There’s much work to be done by educational historians on the so-called educational reform movement.
I've been giving more thought to the historical significance of the education reform movement since I posted this, mostly because I am writing a piece on Teach for America (TFA), where Rhee first made her mark in the world of education reform.

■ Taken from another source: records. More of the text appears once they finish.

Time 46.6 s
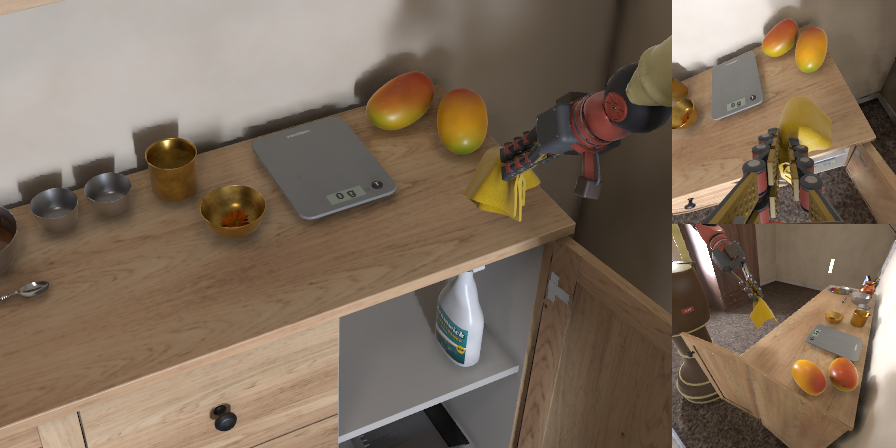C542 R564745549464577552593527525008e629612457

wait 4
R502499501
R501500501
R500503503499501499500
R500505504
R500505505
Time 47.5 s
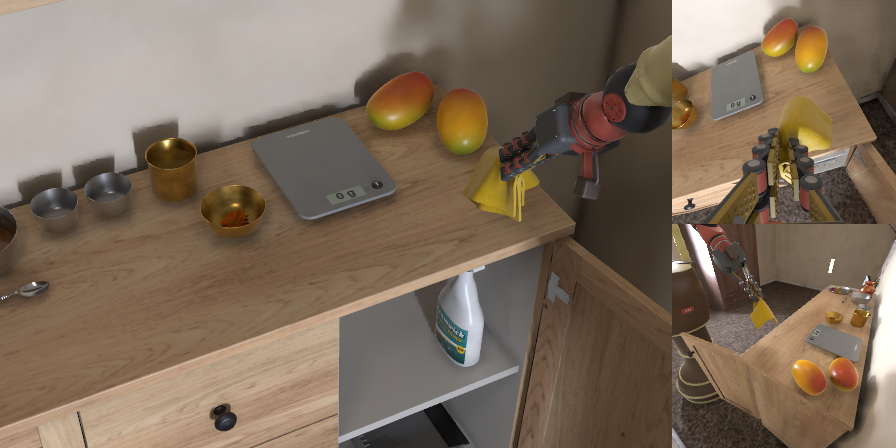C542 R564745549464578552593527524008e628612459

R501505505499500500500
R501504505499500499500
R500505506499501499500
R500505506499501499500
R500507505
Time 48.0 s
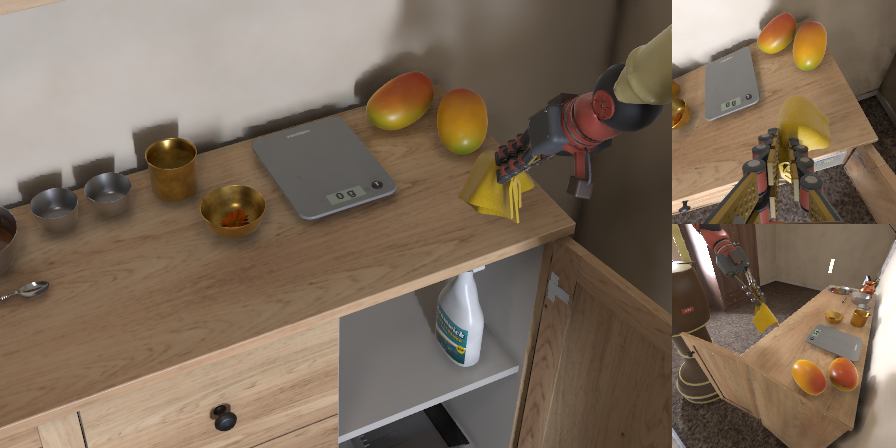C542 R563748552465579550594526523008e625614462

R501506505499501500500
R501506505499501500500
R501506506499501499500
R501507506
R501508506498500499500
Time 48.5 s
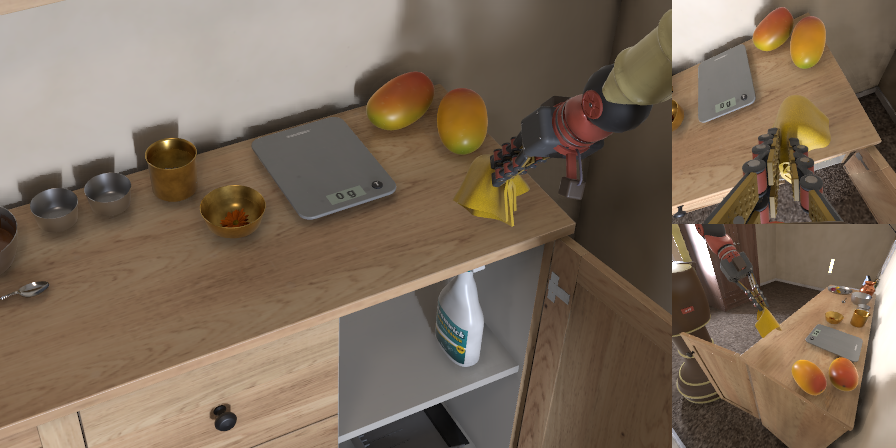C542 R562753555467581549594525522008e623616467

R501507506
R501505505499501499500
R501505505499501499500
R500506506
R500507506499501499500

Rhee’s professional biography highlights the baffling place of TFA relative to the knotty history of American education reform. The last education leader as polarizing as Rhee was Albert Shanker, the longtime head of the New York City United Federation of Teachers (UFT) and the American Federation of Teachers (AFT). Shanker’s fractious legacy is evident in that he was both lampooned in the Woody Allen film Sleeper, as the man who blew up the world no less, and posthumously awarded the Medal of Freedom by President Clinton. The paradoxical connections between Rhee, the leading anti-teacher’s unionist, and Shanker, the most important teacher’s unionist in American history, do not end there, however. When Shanker infamously lead the UFT out on three separate teacher’s strikes in the fall of 1968, in what became known as the Ocean Hill-Brownsville Crisis (which I blogged about here, in the context of thinking about communitarianism), Shanker was defending an educational order similar to that which TFA has attached itself to: a standardized system of accountability believed to be meritocratic. It goes without saying that these similarities are deeply ironic.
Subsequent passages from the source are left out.